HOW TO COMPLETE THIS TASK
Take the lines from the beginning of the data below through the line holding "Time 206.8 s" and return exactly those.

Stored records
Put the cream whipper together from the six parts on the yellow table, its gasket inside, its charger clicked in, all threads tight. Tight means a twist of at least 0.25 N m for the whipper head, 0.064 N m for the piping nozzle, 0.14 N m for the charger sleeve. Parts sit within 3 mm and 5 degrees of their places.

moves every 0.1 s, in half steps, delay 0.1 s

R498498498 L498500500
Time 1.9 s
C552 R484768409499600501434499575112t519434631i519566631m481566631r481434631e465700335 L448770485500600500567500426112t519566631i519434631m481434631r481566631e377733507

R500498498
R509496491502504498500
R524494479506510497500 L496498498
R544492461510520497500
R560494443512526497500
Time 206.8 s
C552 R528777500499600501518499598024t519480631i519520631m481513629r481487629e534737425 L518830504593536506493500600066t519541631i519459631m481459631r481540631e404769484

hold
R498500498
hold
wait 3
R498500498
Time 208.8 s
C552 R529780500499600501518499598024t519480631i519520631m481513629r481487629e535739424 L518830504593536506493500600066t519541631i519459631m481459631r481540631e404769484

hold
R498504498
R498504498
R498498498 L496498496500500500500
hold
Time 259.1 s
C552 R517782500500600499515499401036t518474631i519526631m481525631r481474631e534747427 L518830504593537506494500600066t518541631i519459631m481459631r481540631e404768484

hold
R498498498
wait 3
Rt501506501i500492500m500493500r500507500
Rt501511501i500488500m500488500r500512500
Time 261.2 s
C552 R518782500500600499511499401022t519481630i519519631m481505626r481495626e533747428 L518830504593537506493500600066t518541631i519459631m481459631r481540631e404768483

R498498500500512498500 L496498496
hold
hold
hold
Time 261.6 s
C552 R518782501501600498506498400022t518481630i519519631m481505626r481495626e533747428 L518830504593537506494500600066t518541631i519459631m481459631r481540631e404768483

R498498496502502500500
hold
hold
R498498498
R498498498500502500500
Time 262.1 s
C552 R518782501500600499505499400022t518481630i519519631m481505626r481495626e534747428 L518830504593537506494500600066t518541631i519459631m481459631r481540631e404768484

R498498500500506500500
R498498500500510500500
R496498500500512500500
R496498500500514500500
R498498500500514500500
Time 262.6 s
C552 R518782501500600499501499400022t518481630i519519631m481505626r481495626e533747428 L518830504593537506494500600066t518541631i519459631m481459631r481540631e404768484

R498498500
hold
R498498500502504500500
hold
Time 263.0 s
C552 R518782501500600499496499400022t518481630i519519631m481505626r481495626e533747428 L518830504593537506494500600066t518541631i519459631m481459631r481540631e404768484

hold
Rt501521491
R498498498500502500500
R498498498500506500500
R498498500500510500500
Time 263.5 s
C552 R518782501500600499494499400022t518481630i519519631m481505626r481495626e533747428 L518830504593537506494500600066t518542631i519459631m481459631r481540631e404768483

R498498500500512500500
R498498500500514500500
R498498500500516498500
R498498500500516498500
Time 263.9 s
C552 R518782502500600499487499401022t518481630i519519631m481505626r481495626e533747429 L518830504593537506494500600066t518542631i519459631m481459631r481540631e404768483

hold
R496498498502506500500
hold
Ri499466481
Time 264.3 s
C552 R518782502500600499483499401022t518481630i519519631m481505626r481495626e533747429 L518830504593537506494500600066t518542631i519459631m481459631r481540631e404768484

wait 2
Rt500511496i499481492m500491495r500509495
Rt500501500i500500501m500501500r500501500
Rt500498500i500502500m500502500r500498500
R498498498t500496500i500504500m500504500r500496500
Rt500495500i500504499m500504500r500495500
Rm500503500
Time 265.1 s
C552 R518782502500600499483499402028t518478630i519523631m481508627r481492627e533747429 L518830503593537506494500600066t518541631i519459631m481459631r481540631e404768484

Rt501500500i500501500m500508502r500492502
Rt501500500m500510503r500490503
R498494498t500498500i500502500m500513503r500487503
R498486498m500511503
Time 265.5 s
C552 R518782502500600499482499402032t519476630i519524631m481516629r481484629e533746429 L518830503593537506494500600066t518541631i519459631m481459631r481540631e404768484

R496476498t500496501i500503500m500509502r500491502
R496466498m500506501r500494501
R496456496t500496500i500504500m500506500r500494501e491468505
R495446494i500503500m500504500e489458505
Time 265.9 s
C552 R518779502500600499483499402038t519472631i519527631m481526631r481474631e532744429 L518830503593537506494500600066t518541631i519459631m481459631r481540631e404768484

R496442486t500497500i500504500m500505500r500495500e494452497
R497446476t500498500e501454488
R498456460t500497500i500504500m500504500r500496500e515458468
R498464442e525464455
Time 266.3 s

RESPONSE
Put the cream whipper together from the six parts on the yellow table, its gasket inside, its charger clicked in, all threads tight. Tight means a twist of at least 0.25 N m for the whipper head, 0.064 N m for the piping nozzle, 0.14 N m for the charger sleeve. Parts sit within 3 mm and 5 degrees of their places.

moves every 0.1 s, in half steps, delay 0.1 s

R498498498 L498500500
Time 1.9 s
C552 R484768409499600501434499575112t519434631i519566631m481566631r481434631e465700335 L448770485500600500567500426112t519566631i519434631m481434631r481566631e377733507

R500498498
R509496491502504498500
R524494479506510497500 L496498498
R544492461510520497500
R560494443512526497500
Time 206.8 s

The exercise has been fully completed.